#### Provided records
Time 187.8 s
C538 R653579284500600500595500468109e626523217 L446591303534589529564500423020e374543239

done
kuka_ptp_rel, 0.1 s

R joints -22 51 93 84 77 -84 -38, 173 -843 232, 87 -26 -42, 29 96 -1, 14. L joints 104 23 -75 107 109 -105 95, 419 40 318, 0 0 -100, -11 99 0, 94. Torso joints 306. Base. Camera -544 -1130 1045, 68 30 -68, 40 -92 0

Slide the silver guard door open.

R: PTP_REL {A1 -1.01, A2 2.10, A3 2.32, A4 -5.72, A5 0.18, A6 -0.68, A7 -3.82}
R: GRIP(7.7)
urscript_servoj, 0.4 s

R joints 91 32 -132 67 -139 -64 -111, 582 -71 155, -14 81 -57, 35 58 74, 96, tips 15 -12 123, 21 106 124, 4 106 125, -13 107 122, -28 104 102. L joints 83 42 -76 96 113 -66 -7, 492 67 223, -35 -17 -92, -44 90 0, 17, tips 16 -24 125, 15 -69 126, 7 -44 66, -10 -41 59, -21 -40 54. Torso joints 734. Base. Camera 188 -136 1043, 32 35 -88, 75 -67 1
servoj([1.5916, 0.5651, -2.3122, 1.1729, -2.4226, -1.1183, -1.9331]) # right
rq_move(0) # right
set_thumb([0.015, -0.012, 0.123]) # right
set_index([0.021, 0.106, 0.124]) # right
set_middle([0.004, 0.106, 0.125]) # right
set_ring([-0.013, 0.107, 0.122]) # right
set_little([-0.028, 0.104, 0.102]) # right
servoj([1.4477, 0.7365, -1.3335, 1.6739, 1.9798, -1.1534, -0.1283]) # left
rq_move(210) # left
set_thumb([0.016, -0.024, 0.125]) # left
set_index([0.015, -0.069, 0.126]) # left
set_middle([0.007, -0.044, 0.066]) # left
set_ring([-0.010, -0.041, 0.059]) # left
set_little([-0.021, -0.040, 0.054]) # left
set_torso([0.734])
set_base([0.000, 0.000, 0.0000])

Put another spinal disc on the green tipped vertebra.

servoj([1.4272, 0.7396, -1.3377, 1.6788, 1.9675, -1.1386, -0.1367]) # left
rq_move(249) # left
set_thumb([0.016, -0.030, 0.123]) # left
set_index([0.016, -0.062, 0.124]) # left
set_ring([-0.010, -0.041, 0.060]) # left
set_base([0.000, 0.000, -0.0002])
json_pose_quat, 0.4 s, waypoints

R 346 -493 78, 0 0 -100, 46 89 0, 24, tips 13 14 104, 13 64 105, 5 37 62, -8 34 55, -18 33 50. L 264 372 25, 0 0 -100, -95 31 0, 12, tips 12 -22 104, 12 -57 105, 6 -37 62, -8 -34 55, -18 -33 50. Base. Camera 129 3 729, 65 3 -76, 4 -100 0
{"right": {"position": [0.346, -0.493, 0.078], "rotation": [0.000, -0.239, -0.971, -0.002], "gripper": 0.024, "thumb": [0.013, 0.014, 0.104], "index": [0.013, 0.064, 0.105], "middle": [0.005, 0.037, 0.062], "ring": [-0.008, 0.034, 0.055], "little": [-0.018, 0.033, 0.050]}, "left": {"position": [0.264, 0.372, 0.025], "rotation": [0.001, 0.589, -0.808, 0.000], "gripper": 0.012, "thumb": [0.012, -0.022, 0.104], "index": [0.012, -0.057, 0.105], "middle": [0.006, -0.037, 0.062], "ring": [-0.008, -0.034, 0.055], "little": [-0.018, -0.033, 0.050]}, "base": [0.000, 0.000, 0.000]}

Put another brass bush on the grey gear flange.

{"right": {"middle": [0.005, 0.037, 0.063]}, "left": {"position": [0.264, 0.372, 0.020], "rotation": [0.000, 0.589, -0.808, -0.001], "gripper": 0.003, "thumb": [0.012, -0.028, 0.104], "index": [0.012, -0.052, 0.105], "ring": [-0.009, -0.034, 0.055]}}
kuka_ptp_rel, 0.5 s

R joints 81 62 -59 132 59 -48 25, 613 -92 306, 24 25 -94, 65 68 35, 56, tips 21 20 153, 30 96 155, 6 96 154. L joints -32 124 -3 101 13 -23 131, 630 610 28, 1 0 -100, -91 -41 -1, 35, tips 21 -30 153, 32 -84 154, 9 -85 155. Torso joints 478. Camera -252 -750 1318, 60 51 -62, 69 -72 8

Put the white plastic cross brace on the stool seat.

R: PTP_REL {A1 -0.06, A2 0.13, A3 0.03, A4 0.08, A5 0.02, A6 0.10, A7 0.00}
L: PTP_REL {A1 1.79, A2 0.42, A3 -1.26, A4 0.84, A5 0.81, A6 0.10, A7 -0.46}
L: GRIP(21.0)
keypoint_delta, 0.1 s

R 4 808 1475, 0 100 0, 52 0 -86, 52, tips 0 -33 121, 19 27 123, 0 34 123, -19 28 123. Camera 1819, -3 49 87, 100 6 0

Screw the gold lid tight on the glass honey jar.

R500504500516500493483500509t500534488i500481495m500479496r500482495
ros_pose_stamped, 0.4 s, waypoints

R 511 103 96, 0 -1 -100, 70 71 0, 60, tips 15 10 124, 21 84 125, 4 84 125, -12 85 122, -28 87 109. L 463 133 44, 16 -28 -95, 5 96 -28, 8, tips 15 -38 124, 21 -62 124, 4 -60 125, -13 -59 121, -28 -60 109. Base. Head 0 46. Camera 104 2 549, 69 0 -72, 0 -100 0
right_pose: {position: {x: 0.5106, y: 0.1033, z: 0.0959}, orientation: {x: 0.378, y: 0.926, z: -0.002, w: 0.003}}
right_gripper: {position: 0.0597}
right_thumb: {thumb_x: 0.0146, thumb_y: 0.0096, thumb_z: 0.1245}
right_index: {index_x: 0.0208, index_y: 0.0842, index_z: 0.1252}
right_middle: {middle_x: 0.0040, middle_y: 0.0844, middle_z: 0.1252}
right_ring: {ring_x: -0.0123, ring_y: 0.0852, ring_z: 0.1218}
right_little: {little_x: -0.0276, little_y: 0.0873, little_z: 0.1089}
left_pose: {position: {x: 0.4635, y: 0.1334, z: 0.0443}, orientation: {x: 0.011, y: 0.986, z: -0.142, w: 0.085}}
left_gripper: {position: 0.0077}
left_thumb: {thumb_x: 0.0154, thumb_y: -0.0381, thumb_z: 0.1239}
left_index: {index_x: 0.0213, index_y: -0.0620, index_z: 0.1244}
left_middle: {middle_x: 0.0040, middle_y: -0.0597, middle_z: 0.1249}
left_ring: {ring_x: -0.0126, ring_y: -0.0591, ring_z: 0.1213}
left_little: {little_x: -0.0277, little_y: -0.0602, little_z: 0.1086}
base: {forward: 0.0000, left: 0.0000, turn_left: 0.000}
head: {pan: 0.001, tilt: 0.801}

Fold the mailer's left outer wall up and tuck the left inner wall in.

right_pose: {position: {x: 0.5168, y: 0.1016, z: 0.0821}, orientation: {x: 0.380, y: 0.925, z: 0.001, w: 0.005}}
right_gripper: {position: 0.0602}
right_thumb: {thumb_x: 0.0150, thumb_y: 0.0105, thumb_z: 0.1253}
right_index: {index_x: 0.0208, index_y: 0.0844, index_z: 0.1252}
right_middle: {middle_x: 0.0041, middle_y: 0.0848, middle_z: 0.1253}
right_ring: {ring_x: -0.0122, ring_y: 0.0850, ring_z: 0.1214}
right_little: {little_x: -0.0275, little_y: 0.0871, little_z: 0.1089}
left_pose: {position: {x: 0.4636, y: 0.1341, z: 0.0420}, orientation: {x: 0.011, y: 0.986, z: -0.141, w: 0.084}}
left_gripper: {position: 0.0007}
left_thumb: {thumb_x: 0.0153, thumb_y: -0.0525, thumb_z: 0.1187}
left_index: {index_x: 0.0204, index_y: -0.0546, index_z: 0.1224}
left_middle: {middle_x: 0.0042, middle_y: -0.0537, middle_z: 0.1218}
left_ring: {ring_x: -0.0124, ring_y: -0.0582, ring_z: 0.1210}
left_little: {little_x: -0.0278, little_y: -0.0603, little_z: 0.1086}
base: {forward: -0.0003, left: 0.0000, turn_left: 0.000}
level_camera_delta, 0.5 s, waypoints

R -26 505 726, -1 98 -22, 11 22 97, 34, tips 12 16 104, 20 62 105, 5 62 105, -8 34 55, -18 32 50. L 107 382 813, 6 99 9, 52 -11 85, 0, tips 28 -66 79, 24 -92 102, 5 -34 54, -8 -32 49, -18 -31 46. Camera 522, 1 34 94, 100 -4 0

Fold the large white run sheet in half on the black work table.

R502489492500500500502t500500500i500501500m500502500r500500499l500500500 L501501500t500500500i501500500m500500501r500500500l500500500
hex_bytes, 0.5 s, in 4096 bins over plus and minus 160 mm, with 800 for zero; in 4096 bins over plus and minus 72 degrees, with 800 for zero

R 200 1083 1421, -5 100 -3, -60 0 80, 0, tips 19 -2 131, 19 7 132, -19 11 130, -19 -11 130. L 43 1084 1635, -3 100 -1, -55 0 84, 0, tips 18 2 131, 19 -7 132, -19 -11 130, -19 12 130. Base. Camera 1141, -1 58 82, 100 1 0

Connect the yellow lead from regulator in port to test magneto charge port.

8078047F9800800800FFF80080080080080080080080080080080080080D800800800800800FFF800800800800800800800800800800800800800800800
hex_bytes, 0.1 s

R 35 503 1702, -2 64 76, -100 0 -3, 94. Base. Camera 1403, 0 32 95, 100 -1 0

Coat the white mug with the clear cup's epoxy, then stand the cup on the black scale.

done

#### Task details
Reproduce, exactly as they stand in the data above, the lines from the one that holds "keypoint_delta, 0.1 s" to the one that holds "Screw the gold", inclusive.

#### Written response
keypoint_delta, 0.1 s

R 4 808 1475, 0 100 0, 52 0 -86, 52, tips 0 -33 121, 19 27 123, 0 34 123, -19 28 123. Camera 1819, -3 49 87, 100 6 0

Screw the gold lid tight on the glass honey jar.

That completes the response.